One night, Betina violently enters Diego and Emilia's house because she finds out about the affair and the two couples discuss. Diego decides not to be partners with Richard anymore, quitting his job at the hospital. He decides to separate and leaves the house. Meanwhile, Richard apologizes to Betina and begs her to get back together, but she refuses.

Two years later, the two couples, who are back together, coincidentally meet in the cinema. Betina is nearly eight months pregnant and Richard expresses his desire to be friends again with them. They respectfully greet each other and go to see the films.

==Cast==
- Adrián Suar as Diego
- Carla Peterson as Betina
- Julieta Díaz as Emilia
- Juan Minujín as Richard
- Alfredo Casero as Pablo
- Tomás Wicz as Lucas
- Micaela Cuccaresi as China

==Reception==
The film received mixed to positive reviews. Most critics praised the performance of the cast. Debate has centered on the conservatism of the ending, while the film was publicized as transgressive.

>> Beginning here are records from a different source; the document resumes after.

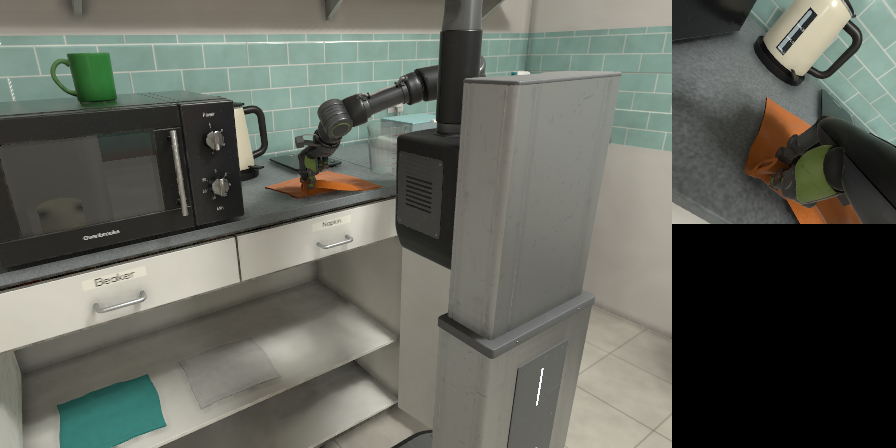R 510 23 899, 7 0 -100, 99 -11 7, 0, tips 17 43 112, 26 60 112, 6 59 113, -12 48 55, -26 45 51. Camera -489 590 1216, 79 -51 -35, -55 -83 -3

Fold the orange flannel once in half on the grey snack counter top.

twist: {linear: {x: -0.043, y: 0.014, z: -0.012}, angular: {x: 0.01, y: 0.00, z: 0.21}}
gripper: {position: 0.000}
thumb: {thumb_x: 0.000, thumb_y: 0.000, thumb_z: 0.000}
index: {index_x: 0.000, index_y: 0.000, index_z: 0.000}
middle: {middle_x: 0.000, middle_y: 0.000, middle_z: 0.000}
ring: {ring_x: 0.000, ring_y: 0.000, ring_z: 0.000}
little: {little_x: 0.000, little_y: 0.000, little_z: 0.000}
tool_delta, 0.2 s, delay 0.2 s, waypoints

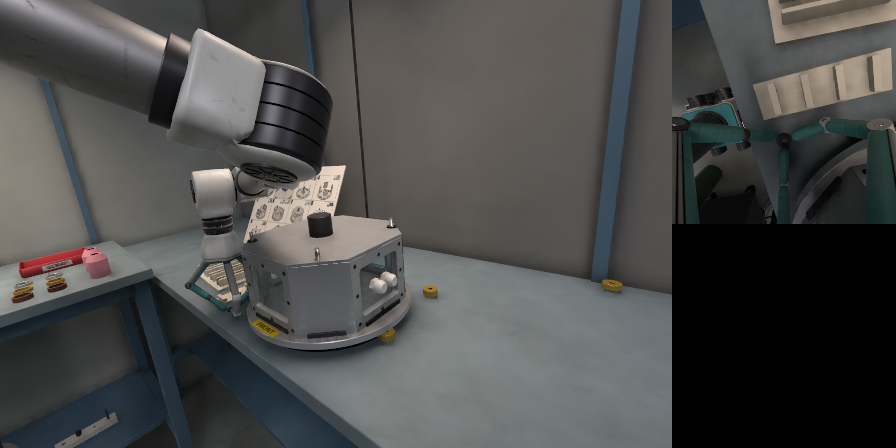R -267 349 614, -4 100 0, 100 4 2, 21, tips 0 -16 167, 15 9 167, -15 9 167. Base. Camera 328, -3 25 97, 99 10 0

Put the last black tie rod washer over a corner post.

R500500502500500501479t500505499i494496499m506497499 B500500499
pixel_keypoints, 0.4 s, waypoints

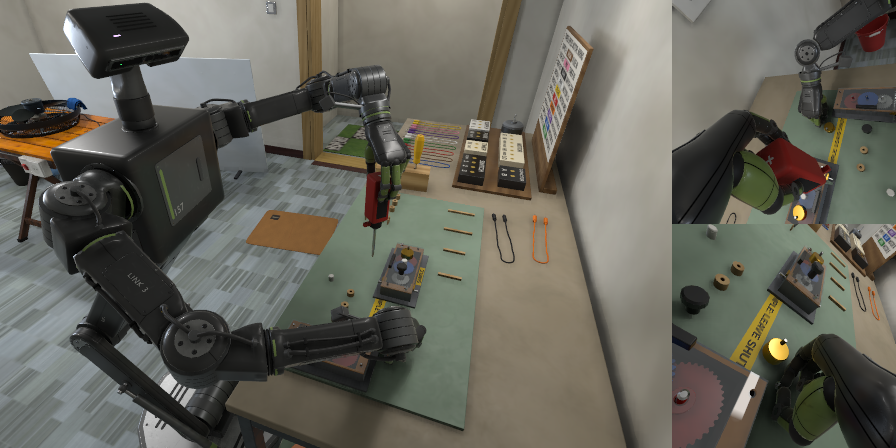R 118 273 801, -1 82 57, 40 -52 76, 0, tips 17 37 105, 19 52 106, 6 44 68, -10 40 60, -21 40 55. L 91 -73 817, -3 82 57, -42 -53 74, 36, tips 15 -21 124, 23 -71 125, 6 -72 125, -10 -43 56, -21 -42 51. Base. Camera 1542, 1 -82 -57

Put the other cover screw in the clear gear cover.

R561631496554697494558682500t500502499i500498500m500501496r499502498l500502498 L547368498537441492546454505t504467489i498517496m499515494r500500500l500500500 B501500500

Catalina Dlugi of Todo Noticias called the film "spicy and funny". La Prensas Isabel Croce highlighted Julieta Díaz's performance and described the film as "a good comedy starring an attractive foursome". La Capital called Alfredo Casero's role "noteworthy" and wrote "it is a movie with risky events and direct, crude language, but fails to exceed the occurrence of Un novio para mi mujer. La Voz del Interior considered "one of the successes of 2+2 is the choice of the cast" and that it has "very funny moments, risky and very well done erotic scenes, tense situations that give nuance to the story." Página/12s Horacio Bernades described the film as "not only very worthy, technically flawless and very enjoyable, but unusually accomplished and provocative, for the needy Argentine film industry standards."

Julio Nakamurakare of the Buenos Aires Herald called 2+2 "so predictable and narrow-minded as to negate what's been previously proclaimed out loud as a war cry." Javier Porta Fouz of HiperCrítico panned Iván Wyszogrod's musicalization of the film, and described the film as "condescending, awkward, scrawny, besieged by its 'concept of selling'." Función Agotadas Nicolás Viademonte particularly criticized the ending, writing "[Kaplan] gets to throw away in 20 minutes what had been built with very good pulse in 80" and that the last thirty minutes of the movie "lacked the 'revolutionary', fresh, youthful spirit that carried in its starting time."